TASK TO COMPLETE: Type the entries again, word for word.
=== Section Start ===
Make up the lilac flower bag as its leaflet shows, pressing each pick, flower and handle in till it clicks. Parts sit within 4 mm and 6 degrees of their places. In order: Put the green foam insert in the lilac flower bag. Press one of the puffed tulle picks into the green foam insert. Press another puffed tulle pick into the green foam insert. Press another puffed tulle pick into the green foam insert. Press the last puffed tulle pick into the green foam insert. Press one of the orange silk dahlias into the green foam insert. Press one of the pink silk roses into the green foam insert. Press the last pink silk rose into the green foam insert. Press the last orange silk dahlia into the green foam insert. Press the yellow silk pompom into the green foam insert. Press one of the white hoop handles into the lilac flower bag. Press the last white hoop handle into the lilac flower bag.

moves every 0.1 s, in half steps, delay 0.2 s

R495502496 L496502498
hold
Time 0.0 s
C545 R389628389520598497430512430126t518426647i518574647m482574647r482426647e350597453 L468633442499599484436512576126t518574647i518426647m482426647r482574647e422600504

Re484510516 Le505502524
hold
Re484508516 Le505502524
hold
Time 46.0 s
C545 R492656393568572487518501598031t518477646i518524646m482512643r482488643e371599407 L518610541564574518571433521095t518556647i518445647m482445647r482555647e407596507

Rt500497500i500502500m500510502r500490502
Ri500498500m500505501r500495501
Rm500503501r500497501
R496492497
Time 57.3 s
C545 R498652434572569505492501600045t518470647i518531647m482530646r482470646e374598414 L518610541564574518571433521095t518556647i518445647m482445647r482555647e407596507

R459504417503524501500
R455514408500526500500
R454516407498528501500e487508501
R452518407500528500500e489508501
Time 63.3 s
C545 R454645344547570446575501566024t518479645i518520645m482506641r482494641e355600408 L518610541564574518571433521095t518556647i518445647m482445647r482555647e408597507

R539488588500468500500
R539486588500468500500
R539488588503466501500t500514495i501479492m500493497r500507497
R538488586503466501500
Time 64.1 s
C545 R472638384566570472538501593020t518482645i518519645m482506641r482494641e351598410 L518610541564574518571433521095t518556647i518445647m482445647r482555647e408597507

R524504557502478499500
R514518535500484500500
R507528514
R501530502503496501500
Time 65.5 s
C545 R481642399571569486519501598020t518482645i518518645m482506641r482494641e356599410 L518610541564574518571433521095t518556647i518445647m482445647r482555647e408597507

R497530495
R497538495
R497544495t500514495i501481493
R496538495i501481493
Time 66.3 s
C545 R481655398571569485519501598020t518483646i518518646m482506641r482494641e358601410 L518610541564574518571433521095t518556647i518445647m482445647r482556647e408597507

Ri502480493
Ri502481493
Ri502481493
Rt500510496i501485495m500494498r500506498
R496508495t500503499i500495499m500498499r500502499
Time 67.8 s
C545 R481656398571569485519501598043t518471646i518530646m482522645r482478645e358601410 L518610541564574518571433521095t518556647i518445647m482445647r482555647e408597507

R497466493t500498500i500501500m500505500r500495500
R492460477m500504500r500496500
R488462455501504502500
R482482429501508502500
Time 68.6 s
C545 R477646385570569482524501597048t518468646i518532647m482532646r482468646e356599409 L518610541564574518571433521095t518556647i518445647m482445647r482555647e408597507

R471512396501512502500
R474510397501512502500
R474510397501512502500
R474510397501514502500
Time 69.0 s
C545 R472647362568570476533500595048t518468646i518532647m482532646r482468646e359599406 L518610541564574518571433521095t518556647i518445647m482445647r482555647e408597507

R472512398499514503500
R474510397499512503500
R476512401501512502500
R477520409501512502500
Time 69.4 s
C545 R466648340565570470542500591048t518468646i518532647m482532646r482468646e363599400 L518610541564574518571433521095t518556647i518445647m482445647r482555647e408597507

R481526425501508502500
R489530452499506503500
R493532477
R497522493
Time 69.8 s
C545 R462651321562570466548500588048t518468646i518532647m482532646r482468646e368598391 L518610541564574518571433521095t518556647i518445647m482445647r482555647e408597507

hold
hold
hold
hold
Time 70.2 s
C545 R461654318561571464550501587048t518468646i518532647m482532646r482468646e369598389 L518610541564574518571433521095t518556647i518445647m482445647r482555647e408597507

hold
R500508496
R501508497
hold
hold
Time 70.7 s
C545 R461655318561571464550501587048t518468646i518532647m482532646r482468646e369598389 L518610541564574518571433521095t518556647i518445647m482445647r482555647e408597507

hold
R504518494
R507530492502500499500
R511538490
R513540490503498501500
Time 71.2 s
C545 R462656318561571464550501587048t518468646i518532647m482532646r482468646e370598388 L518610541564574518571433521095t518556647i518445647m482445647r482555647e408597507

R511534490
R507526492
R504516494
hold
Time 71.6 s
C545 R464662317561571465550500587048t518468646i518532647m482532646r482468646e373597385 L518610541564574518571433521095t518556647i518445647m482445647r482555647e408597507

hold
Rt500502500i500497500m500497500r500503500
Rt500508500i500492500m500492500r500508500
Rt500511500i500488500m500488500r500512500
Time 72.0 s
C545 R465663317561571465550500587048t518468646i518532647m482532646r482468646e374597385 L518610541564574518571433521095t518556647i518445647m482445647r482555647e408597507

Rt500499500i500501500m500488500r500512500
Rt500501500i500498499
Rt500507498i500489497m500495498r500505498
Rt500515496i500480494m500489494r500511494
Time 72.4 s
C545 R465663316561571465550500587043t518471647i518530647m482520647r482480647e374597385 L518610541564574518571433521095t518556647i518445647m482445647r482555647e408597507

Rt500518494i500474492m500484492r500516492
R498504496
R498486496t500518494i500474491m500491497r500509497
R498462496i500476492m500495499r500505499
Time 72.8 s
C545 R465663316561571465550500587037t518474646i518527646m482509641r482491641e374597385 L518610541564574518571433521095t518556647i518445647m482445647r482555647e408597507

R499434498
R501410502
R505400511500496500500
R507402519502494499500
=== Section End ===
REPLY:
Make up the lilac flower bag as its leaflet shows, pressing each pick, flower and handle in till it clicks. Parts sit within 4 mm and 6 degrees of their places. In order: Put the green foam insert in the lilac flower bag. Press one of the puffed tulle picks into the green foam insert. Press another puffed tulle pick into the green foam insert. Press another puffed tulle pick into the green foam insert. Press the last puffed tulle pick into the green foam insert. Press one of the orange silk dahlias into the green foam insert. Press one of the pink silk roses into the green foam insert. Press the last pink silk rose into the green foam insert. Press the last orange silk dahlia into the green foam insert. Press the yellow silk pompom into the green foam insert. Press one of the white hoop handles into the lilac flower bag. Press the last white hoop handle into the lilac flower bag.

moves every 0.1 s, in half steps, delay 0.2 s

R495502496 L496502498
hold
Time 0.0 s
C545 R389628389520598497430512430126t518426647i518574647m482574647r482426647e350597453 L468633442499599484436512576126t518574647i518426647m482426647r482574647e422600504

Re484510516 Le505502524
hold
Re484508516 Le505502524
hold
Time 46.0 s
C545 R492656393568572487518501598031t518477646i518524646m482512643r482488643e371599407 L518610541564574518571433521095t518556647i518445647m482445647r482555647e407596507

Rt500497500i500502500m500510502r500490502
Ri500498500m500505501r500495501
Rm500503501r500497501
R496492497
Time 57.3 s
C545 R498652434572569505492501600045t518470647i518531647m482530646r482470646e374598414 L518610541564574518571433521095t518556647i518445647m482445647r482555647e407596507

R459504417503524501500
R455514408500526500500
R454516407498528501500e487508501
R452518407500528500500e489508501
Time 63.3 s
C545 R454645344547570446575501566024t518479645i518520645m482506641r482494641e355600408 L518610541564574518571433521095t518556647i518445647m482445647r482555647e408597507

R539488588500468500500
R539486588500468500500
R539488588503466501500t500514495i501479492m500493497r500507497
R538488586503466501500
Time 64.1 s
C545 R472638384566570472538501593020t518482645i518519645m482506641r482494641e351598410 L518610541564574518571433521095t518556647i518445647m482445647r482555647e408597507

R524504557502478499500
R514518535500484500500
R507528514
R501530502503496501500
Time 65.5 s
C545 R481642399571569486519501598020t518482645i518518645m482506641r482494641e356599410 L518610541564574518571433521095t518556647i518445647m482445647r482555647e408597507

R497530495
R497538495
R497544495t500514495i501481493
R496538495i501481493
Time 66.3 s
C545 R481655398571569485519501598020t518483646i518518646m482506641r482494641e358601410 L518610541564574518571433521095t518556647i518445647m482445647r482556647e408597507

Ri502480493
Ri502481493
Ri502481493
Rt500510496i501485495m500494498r500506498
R496508495t500503499i500495499m500498499r500502499
Time 67.8 s
C545 R481656398571569485519501598043t518471646i518530646m482522645r482478645e358601410 L518610541564574518571433521095t518556647i518445647m482445647r482555647e408597507

R497466493t500498500i500501500m500505500r500495500
R492460477m500504500r500496500
R488462455501504502500
R482482429501508502500
Time 68.6 s
C545 R477646385570569482524501597048t518468646i518532647m482532646r482468646e356599409 L518610541564574518571433521095t518556647i518445647m482445647r482555647e408597507

R471512396501512502500
R474510397501512502500
R474510397501512502500
R474510397501514502500
Time 69.0 s
C545 R472647362568570476533500595048t518468646i518532647m482532646r482468646e359599406 L518610541564574518571433521095t518556647i518445647m482445647r482555647e408597507

R472512398499514503500
R474510397499512503500
R476512401501512502500
R477520409501512502500
Time 69.4 s
C545 R466648340565570470542500591048t518468646i518532647m482532646r482468646e363599400 L518610541564574518571433521095t518556647i518445647m482445647r482555647e408597507

R481526425501508502500
R489530452499506503500
R493532477
R497522493
Time 69.8 s
C545 R462651321562570466548500588048t518468646i518532647m482532646r482468646e368598391 L518610541564574518571433521095t518556647i518445647m482445647r482555647e408597507

hold
hold
hold
hold
Time 70.2 s
C545 R461654318561571464550501587048t518468646i518532647m482532646r482468646e369598389 L518610541564574518571433521095t518556647i518445647m482445647r482555647e408597507

hold
R500508496
R501508497
hold
hold
Time 70.7 s
C545 R461655318561571464550501587048t518468646i518532647m482532646r482468646e369598389 L518610541564574518571433521095t518556647i518445647m482445647r482555647e408597507

hold
R504518494
R507530492502500499500
R511538490
R513540490503498501500
Time 71.2 s
C545 R462656318561571464550501587048t518468646i518532647m482532646r482468646e370598388 L518610541564574518571433521095t518556647i518445647m482445647r482555647e408597507

R511534490
R507526492
R504516494
hold
Time 71.6 s
C545 R464662317561571465550500587048t518468646i518532647m482532646r482468646e373597385 L518610541564574518571433521095t518556647i518445647m482445647r482555647e408597507

hold
Rt500502500i500497500m500497500r500503500
Rt500508500i500492500m500492500r500508500
Rt500511500i500488500m500488500r500512500
Time 72.0 s
C545 R465663317561571465550500587048t518468646i518532647m482532646r482468646e374597385 L518610541564574518571433521095t518556647i518445647m482445647r482555647e408597507

Rt500499500i500501500m500488500r500512500
Rt500501500i500498499
Rt500507498i500489497m500495498r500505498
Rt500515496i500480494m500489494r500511494
Time 72.4 s
C545 R465663316561571465550500587043t518471647i518530647m482520647r482480647e374597385 L518610541564574518571433521095t518556647i518445647m482445647r482555647e408597507

Rt500518494i500474492m500484492r500516492
R498504496
R498486496t500518494i500474491m500491497r500509497
R498462496i500476492m500495499r500505499
Time 72.8 s
C545 R465663316561571465550500587037t518474646i518527646m482509641r482491641e374597385 L518610541564574518571433521095t518556647i518445647m482445647r482555647e408597507

R499434498
R501410502
R505400511500496500500
R507402519502494499500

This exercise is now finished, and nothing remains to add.